Accordingly, I respectfully concur in the majority’s affirmation of the trial court’s granting of summary judgment.

. Paragraph C of La.Code Civ. Proc. art. 3061 became effective in August 15, 2010. The legislature did not express its intent pertaining to retrospective or prospective application of Paragraph C, but it clearly is not a substantive change and therefore is applicable retroactively. See Sudwischer v. Estate of Hoffpauir, 97-0785, p. 9 (La. 12/12/97), 705 So.2d 724, 728. Because an appellate court is bound to apply the law as it exists at the time of its decision, see Jacobs v. City of Bunkie, 98-2510, (La.5/18/1999), 737 So.2d 14, 19 (even where the law has changed during pen-dency of suit, if retroactive application is permissible, new law applies on appeal), Paragraph C is determinative in the matter before us.

. Mrs. Minvielle has not sought review of the denial of her motion for summary judgment in this appeal of the final judgment granting Mrs. DiLeo's motion for summary judgment. She was entitled to seek review of the merits of the ruling of that interlocutory judgment at the same time she seeks review of the merits of the final judgment. See People of the Living God v. Chantilly Corp., 251 La. 943, 207 So.2d 752 (1968). See also Roger A. Stetter, LOUISIANA CIVIL APPELLATE PROCEDURE, § 3:32 (2010-2011 ed.) ("When an unrestricted appeal is taken from a final judgment, the appellant is entitled to seek review of all adverse interlocutory rulings adverse to him, in addition to review of the final judgment.”) Mrs. Minvielle’s failure to assign as error the denial of her motion ordinarily prevents us from considering the merits and granting her relief therefrom. See Rule 2-12.4, Uniform Rules — Courts of Appeal. But see also La. C.C.P. arts. 2124 and 2129, and Merrill v. Greyhound Lines, Inc., 10-2827 (La.4/29/11), 60 So.3d 600.

. By custom I refer to Judge Lombard’s opinion as the majority opinion although only the result and not the reasoning commands a majority.

. I do note that Mrs. DiLeo has sought alternative relief to annul the original judgment in the event that the amended judgment was annulled.

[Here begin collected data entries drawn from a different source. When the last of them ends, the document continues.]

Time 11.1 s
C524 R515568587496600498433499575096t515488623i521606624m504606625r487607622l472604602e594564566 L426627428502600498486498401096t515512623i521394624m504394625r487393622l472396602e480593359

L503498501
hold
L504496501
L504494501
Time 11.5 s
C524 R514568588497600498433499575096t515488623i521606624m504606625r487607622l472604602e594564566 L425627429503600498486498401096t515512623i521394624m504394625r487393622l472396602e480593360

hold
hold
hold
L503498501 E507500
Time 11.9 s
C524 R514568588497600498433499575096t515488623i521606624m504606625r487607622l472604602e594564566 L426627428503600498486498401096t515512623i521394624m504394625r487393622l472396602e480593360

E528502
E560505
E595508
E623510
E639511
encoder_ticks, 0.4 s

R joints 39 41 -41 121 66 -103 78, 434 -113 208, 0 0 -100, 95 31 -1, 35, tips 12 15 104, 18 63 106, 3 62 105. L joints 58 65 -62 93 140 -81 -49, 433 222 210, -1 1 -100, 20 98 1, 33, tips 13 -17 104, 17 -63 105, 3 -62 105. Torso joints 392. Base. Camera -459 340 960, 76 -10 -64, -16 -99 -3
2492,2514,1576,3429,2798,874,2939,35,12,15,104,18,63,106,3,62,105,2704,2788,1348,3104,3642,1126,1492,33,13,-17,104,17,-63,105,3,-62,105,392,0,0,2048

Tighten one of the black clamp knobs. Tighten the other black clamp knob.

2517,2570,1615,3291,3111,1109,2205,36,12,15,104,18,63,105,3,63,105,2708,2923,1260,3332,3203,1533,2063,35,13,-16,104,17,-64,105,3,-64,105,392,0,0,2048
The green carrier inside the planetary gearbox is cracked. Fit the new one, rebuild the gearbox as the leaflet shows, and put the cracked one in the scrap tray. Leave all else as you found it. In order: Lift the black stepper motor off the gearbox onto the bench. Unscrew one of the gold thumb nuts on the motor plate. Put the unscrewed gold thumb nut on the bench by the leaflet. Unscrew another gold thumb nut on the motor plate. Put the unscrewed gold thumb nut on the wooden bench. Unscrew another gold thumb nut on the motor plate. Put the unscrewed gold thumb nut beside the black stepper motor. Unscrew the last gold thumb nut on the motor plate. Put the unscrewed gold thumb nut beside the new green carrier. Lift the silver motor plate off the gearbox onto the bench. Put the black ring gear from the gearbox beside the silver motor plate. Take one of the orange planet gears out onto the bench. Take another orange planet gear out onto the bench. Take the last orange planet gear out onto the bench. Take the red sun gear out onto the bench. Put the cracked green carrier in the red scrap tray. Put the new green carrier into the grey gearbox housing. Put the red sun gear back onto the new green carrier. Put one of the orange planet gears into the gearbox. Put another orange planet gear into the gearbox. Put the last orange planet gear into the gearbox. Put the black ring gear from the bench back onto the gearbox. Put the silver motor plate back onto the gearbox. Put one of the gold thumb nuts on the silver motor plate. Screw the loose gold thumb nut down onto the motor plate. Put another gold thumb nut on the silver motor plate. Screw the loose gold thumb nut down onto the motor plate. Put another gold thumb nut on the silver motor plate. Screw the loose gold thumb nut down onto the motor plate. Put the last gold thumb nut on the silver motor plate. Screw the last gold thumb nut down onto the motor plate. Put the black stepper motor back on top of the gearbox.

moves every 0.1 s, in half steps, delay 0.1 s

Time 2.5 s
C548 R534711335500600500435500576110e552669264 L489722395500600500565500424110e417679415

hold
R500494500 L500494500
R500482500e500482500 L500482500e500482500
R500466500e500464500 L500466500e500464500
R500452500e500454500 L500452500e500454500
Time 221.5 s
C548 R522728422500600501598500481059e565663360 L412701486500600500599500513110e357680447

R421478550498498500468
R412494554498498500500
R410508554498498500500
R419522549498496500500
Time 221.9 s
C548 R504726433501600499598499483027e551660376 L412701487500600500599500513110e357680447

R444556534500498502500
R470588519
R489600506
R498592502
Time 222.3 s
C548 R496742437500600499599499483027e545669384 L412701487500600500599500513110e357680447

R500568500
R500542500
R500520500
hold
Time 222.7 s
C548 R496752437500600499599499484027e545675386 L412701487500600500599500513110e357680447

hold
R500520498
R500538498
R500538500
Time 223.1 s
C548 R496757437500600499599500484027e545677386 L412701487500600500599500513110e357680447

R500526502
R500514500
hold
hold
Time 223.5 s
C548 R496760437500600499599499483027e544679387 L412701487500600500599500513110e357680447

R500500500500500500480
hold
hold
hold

. Because the testament contains a general legacy, "then by definition under this article there cannot also be a universal legacy. The two legacies are defined in such a way that they cannot exist in the same testament.” Revision Comments — 1997 to La. Civil Code art. 1585. Thus, there are no universal legatees under Mr. DiLeo's testament.

. Mrs. DiLeo also filed a supplemental recon-ventional demand in which she specially pleads Article 3061 C, about which enough has been set forth.

. On remand, Mrs. Minvielle could re-file her motion for summary judgment.

. The majority arrives at this conclusion by relying upon La.Code Civ. Pro. art. 3061(C), which provides that a judgment sending one into possession of a testamentary usufruct automatically incorporates all the terms of the testamentary usufruct without the necessity of stating them. I note that Paragraph C of *502article 3061 was added by the legislature by Acts 2010, No. 226, which became effective August 15, 2010. In the instant case, however, the initial judgment of possession was signed on May 11, 2001 and was amended by the trial court on February 26, 2010, both before the effective date of the statutory amendment adding Paragraph C. I therefore believe the majority’s reliance upon this statute is misplaced.

. See La.Code Civ. Pro. arts. 1971, et seq. (motion for new trial) and 2001, et seq. (action for nullity).

. La. C.C.P. art. 1061 permits the defendant to assert by reconventional demand "any cause of action” he may have against the plaintiff and requires the defendant to assert by reconventional demand all causes of action he may have against the plaintiff that arise out of the transaction or occurrence that is the subject matter of the principal action. In the instant case, therefore, Mrs. DiLeo was clearly permitted, and arguably required, to assert her action for nullity of the original judgment by reconventional demand in the instant suit.